Looks like this issue has taken a step or two *backwards* in the past years. Where as the second function used to be vectorized properly, today it seems neither of them are. Contrast this with Clang, which compiles *both* functions into a single instruction: vaddps xmm0, xmm1, xmm0 or some variant thereof depending on the -m options. Compiler Explorer link: https://godbolt.org/z/2AKhnt
(In reply to Joel Yliluoma from comment #11) > Looks like this issue has taken a step or two *backwards* in the past years. > > Where as the second function used to be vectorized properly, today it seems > neither of them are. Which version do you see vectorizing the second (add2) function? > Contrast this with Clang, which compiles *both* functions into a single > instruction: > > vaddps xmm0, xmm1, xmm0 > > or some variant thereof depending on the -m options. > > Compiler Explorer link: https://godbolt.org/z/2AKhnt The main issues on the GCC side are a) ABI details not exposed at the point of vectorization (several PRs about this exist) b) "Poor" support for two-element float vectors (an understatement, we have some support for MMX but that's integer only, but I'm not sure we've enabled the 3dnow part to be emulated with SSE) oddly enough even with -mmmx -m3dnow I see add2 lowered by veclower so the vector type or the vector add must be unsupported(?). llvm is known to support emulating smaller vectors just fine (and by design is also aware of ABI details).
GCC 4.1.2 is indicated in the bug report headers. Luckily, Compiler Explorer has a copy of that exact version, and it indeed vectorizes the second function: https://godbolt.org/z/DC_SSb On my own system, the earliest I have is 4.6. The Compiler Explorer has 4.4, and it, or anything newer than that, no longer vectorizes either function.
(In reply to Joel Yliluoma from comment #13) > GCC 4.1.2 is indicated in the bug report headers. > Luckily, Compiler Explorer has a copy of that exact version, and it indeed > vectorizes the second function: https://godbolt.org/z/DC_SSb > > On my own system, the earliest I have is 4.6. The Compiler Explorer has 4.4, > and it, or anything newer than that, no longer vectorizes either function. Ah, OK - that's before GCC learned vectorization and is code-generated by RTL expanding return {BIT_FIELD_REF <a, 128, 0> + BIT_FIELD_REF <b, 128, 0>}; so the only vector support was GCCs generic vectors (and intrinsics). The generated code is far from perfect though. I also think llvms code generation is bogus since it appears the ABI does not guarantee zeroed upper elements of the xmm0 argument which means they could contain sNaNs: typedef float ss2 __attribute__((vector_size(8))); typedef float ss4 __attribute__((vector_size(16))); ss2 add2(ss2 a, ss2 b); void bar(ss4 a) { volatile ss2 x; x = add2 ((ss2){a[0], a[1]}, (ss2){a[0], a[1]}); } produces bar: .LFB1: .cfi_startproc subq $56, %rsp .cfi_def_cfa_offset 64 movdqa %xmm0, %xmm1 call add2 movq %xmm0, 24(%rsp) addq $56, %rsp which means we pass through 'a' unchanged.

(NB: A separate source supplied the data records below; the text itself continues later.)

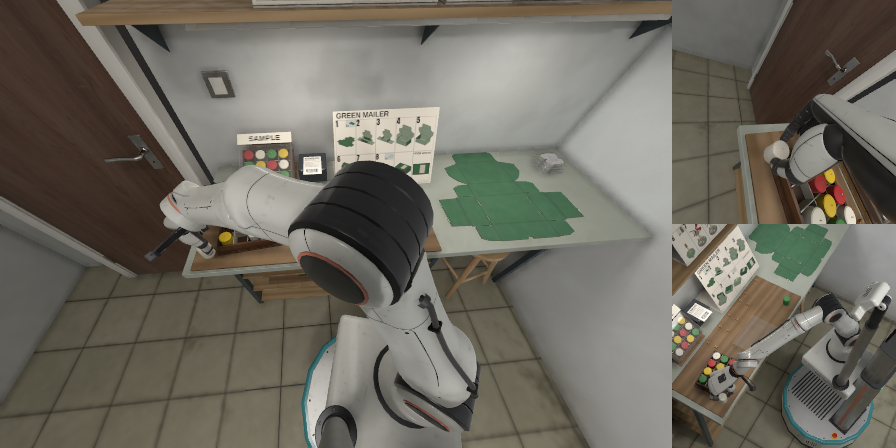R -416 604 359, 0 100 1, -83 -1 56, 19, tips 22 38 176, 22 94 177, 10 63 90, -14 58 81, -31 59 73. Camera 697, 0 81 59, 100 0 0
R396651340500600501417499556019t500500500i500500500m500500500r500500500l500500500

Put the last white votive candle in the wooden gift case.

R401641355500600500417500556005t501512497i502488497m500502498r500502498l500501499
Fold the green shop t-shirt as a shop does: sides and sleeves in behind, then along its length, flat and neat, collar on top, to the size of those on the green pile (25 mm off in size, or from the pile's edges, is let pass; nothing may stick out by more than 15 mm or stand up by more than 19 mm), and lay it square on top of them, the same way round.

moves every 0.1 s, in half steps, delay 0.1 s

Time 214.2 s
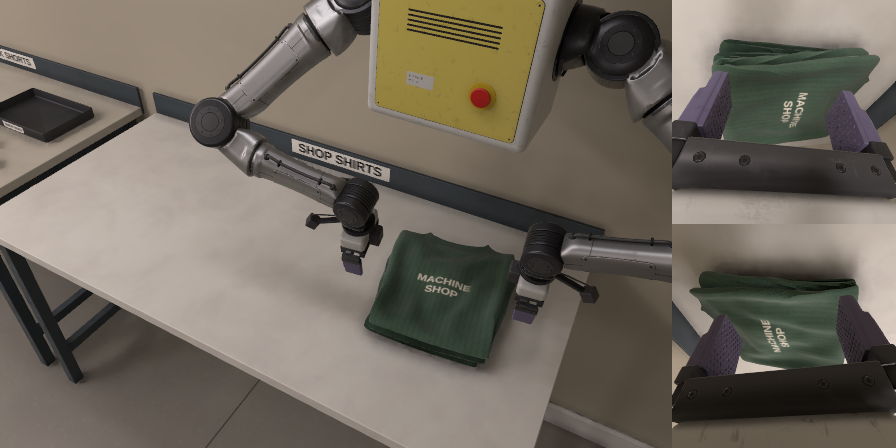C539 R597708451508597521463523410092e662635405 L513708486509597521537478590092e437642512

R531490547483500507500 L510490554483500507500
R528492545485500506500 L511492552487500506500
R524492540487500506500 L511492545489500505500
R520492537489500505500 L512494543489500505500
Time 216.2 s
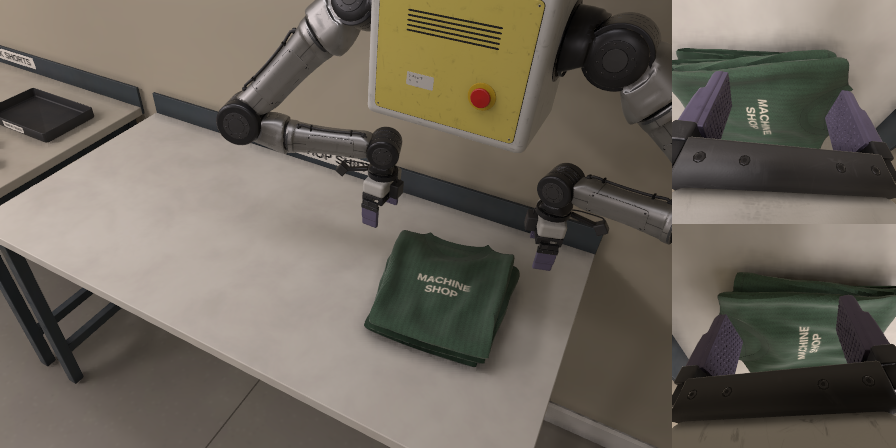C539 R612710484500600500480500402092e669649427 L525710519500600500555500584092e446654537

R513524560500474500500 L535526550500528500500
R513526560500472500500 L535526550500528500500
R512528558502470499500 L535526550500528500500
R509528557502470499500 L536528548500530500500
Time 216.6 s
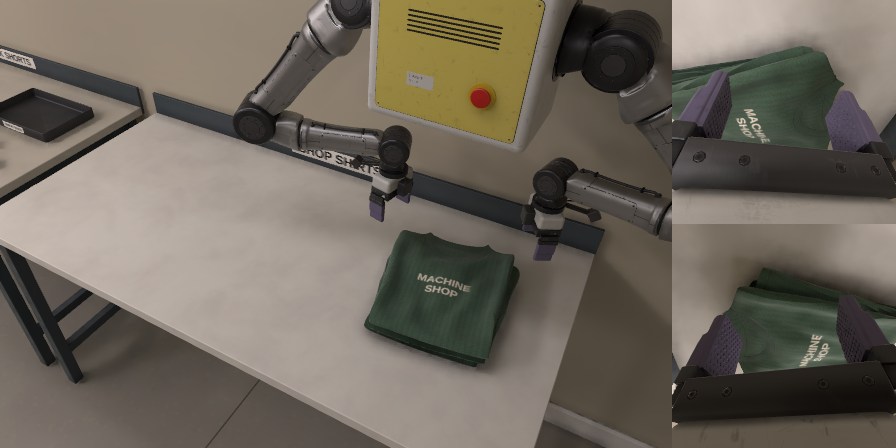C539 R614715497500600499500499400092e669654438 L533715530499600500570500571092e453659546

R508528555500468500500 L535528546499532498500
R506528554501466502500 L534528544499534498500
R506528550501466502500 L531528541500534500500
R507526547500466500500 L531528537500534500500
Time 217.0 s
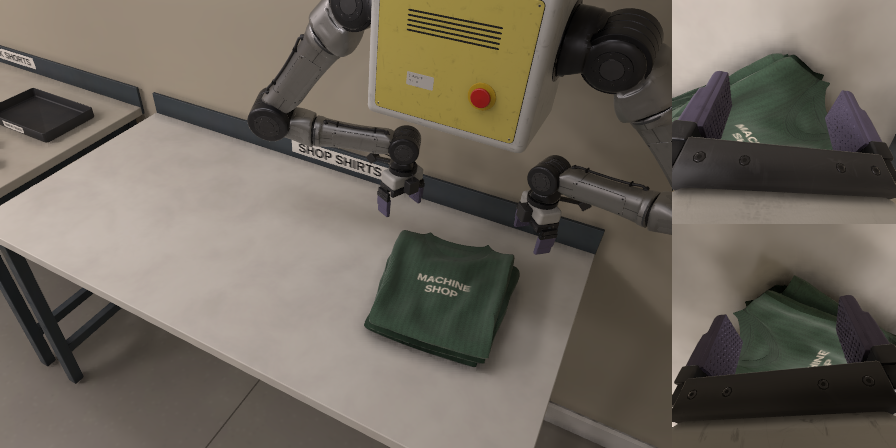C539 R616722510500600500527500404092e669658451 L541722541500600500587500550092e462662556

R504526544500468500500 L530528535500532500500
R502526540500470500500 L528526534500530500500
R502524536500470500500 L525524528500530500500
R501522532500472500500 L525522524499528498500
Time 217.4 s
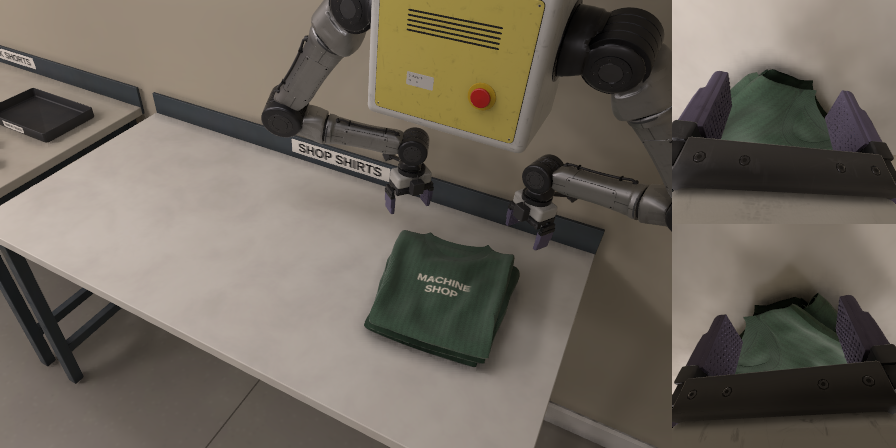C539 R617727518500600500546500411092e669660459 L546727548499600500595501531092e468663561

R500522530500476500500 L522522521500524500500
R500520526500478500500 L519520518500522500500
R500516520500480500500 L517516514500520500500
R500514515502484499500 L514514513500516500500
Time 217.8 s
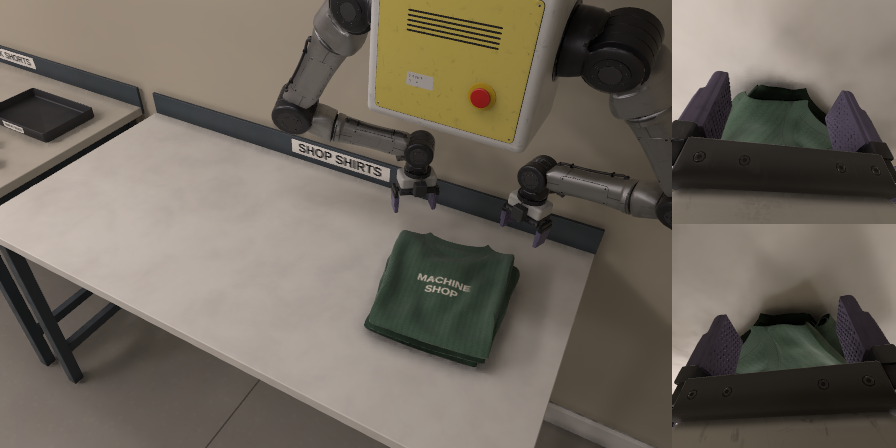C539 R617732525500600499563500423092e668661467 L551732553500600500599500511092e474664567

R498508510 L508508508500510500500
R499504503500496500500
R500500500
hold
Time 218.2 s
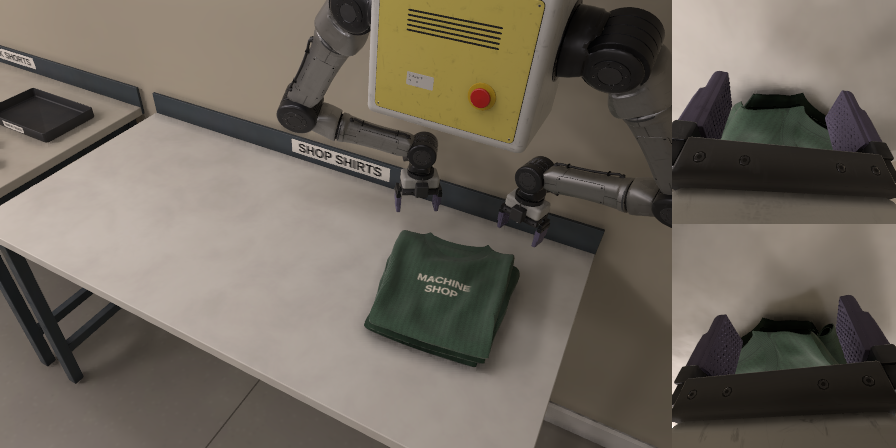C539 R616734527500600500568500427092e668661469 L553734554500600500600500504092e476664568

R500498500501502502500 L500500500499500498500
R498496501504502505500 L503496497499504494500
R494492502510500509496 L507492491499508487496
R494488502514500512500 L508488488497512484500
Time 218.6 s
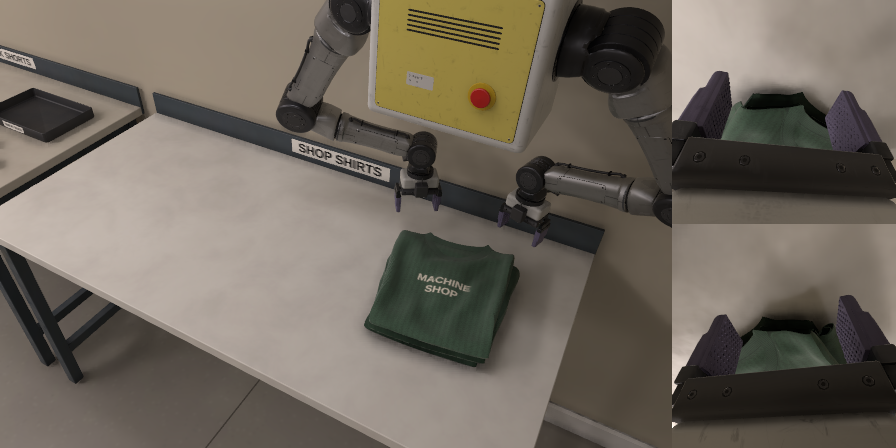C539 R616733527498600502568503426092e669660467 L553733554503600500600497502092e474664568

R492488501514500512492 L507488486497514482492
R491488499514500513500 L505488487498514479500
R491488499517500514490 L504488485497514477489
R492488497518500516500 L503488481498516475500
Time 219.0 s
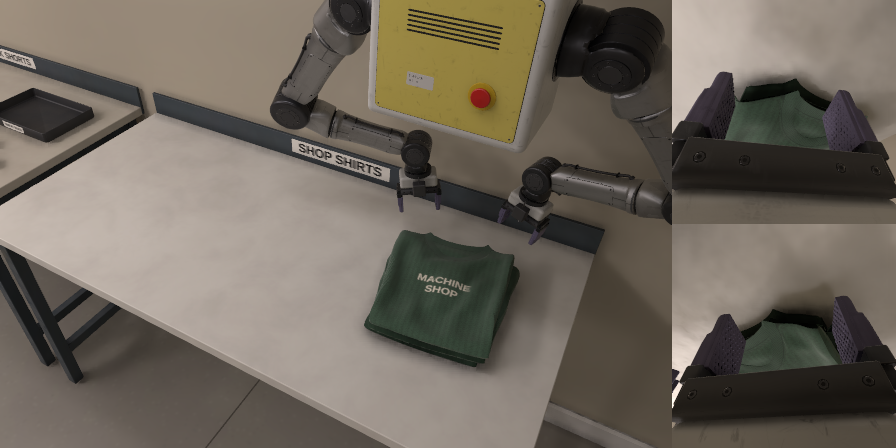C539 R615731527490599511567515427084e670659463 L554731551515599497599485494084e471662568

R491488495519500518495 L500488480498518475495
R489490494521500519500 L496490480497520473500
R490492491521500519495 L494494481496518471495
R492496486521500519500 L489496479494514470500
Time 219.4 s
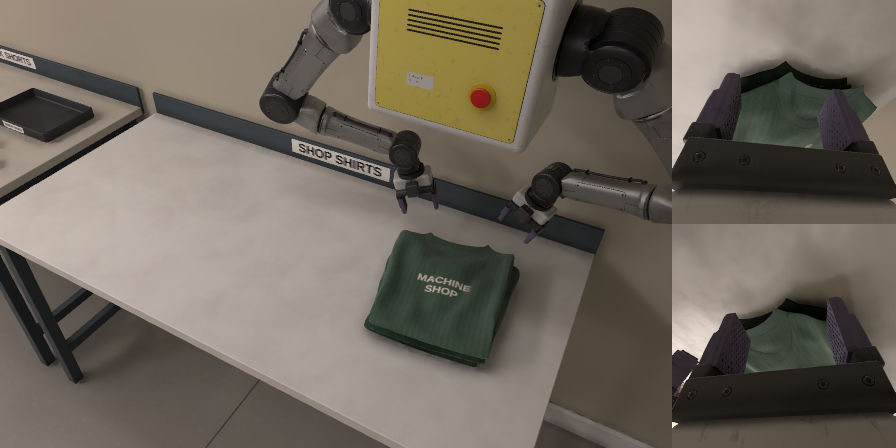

(In reply to Richard Biener from comment #14) > I also think llvms code generation is bogus since it appears the ABI > does not guarantee zeroed upper elements of the xmm0 argument > which means they could contain sNaNs: Why would it matter that the unused portions of the register contain NaNs?
(In reply to Joel Yliluoma from comment #15) > (In reply to Richard Biener from comment #14) > > I also think llvms code generation is bogus since it appears the ABI > > does not guarantee zeroed upper elements of the xmm0 argument > > which means they could contain sNaNs: > > Why would it matter that the unused portions of the register contain NaNs? Because it could then raise exceptions that shouldn't be raised?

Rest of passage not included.